La chambre d'hôpital
Si vous vous voyez contraint de séjourner quelques jours à l'hôpital ou si vous rendez visite à un malade, vous n'échapperez pas au mobilier qui ressemble à s'y méprendre à celui de l'ancienne RDA. Pourquoi mais oui pourquoi, le revêtement des chaises est-il de cette couleur improbable que l'on n'oserait pas qualifier de rose ? Généralement, il fait très chaud et la fenêtre ne s'ouvre pas. C'est sans doute pour que l'on profite au mieux de l'odeur de désinfectant et si par chance, vous arrivez vers 17h30, celle du bouillon servi vers 18h00. Vous pourriez être tenté de faire une pause et de vous rendre dans le kiosque à journaux/cafétéria/boutique de cadeaux. Ne vous y aventurer pas en soirée ! J'y ai vu des parts de tarte au citron meringuée qui réussissaient l'exploit de déplorer leur existence, les blancs d'oeufs avachis et la pâte ramollie...

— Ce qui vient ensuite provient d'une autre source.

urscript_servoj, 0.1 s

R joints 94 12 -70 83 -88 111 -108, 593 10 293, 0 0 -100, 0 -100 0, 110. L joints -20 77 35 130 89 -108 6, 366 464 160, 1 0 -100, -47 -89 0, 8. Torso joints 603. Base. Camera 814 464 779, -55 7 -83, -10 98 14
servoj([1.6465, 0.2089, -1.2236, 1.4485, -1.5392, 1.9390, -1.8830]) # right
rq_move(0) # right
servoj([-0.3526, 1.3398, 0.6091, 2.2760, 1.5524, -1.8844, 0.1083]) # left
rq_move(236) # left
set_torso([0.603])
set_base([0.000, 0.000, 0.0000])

Le couloir d'un établissement scolaire
C'est le grand soir de la réunion parents-professeurs et vous patientez au deuxième étage du bâtiment B devant la salle 248 pour voir Madame * . Elle a le bonheur d'enseigner les sciences physiques à votre ado qui vous raconte les blagues "trop drôles" faites pendant les TP. La lumière est faiblarde dans le couloir, la chaise bien dure et le temps s'écoule lentement. Vous n'avez pas spécialement envie d'entamer la conversation avec d'autres parents et accueillez avec bonheur le chariot emprunté au self que poussent avec entrain deux élèves latinistes. Pour une somme modique, vous aurez le droit à un café dans un gobelet en plastique et une touillette très esthétique. Vous sirotez votre café qui permettra de financer un voyage à Rome tout en fixant un graffiti sur le mur d'en face " Manon, t'es trop bonne". Oh, c'est bien votre nom que vous entendez ! Vous vous recoiffez nerveusement, prête à entendre la pénible vérité, votre héritier est un vrai casse-pied...

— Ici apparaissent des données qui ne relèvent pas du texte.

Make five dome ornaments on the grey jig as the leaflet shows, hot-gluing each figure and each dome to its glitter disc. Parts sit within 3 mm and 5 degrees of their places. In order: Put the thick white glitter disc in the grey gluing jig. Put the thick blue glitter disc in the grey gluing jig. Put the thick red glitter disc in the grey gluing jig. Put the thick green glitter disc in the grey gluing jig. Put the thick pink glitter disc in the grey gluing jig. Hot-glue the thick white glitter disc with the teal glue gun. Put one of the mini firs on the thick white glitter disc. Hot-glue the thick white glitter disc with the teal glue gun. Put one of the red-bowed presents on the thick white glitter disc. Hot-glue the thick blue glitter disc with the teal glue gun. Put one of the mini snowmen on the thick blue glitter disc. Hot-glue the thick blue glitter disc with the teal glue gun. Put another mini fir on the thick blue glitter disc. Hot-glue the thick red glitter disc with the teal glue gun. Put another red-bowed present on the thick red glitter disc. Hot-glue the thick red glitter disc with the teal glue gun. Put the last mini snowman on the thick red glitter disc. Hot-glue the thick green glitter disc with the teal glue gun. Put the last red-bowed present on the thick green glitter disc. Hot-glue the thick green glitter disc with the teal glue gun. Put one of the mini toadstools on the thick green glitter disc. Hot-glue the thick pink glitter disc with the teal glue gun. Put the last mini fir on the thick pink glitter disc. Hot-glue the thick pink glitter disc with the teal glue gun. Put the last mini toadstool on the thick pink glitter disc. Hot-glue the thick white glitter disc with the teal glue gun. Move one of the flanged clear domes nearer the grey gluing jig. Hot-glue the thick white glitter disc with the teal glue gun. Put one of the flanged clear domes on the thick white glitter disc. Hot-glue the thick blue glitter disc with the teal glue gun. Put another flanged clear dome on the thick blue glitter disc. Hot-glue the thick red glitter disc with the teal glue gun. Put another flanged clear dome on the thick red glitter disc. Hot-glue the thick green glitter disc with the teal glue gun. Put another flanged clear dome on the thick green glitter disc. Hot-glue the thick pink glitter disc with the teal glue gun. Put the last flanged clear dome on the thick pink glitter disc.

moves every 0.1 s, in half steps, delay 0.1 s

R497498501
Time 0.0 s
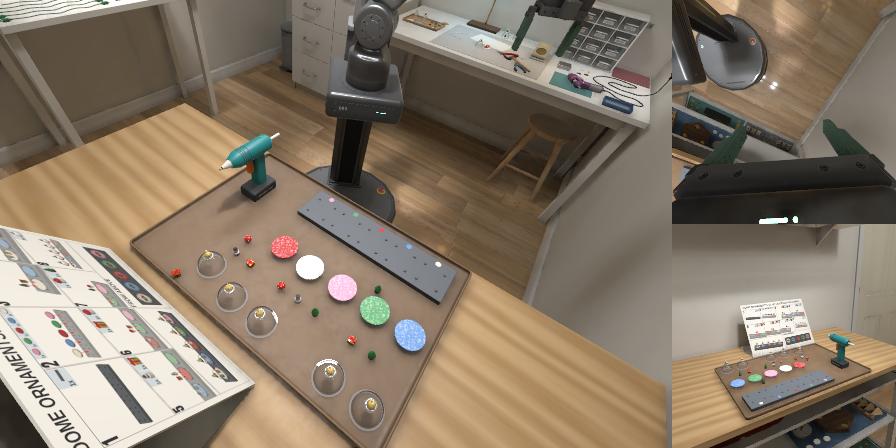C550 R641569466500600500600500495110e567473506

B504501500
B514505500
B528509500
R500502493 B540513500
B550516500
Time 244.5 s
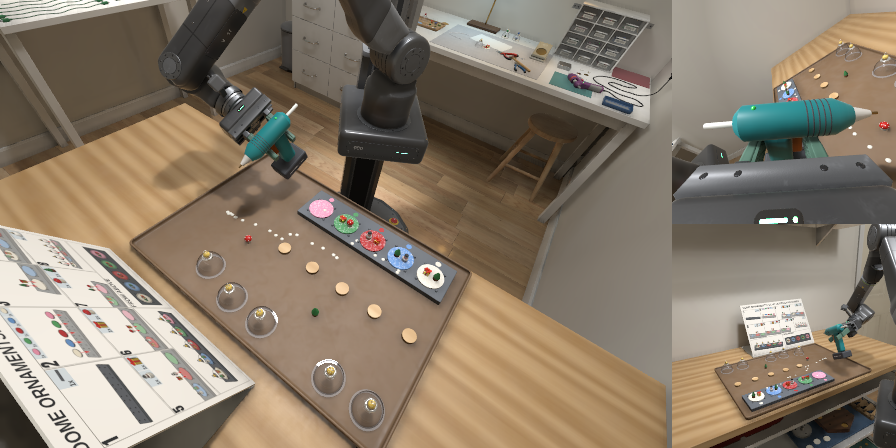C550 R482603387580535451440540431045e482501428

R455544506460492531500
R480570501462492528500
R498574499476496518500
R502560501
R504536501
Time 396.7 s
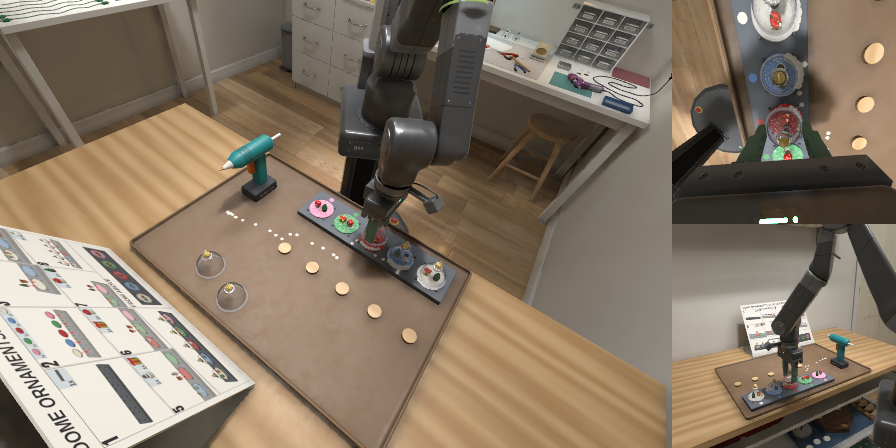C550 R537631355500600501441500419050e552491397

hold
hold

La salle de documentation de votre entreprise
C'est le lieu le plus impersonnel et le plus réfrigérant de l'immeuble. Vous supposez que l'idée à l'origine était de renvoyer une image d'efficacité, de rationnalité, de modernité. Pour vous, la salle semble sortie tout droit de l'univers d'Aldous Huxley : Le Meilleur des mondes. Les fauteuils alignés comme à la parade, l'ordinateur et son fond d'écran style "Big Brother is watching you", la froideur redoutable de l'immense inscription : DOCUMENTATION ne vous donne qu'une envie, prendre la fuite. Cet univers futuriste n'est pas conçu pour recevoir des êtres humains. Sa perfection glacée exige la présence d'androïdes, repousse les hommes dont le coeur palpite...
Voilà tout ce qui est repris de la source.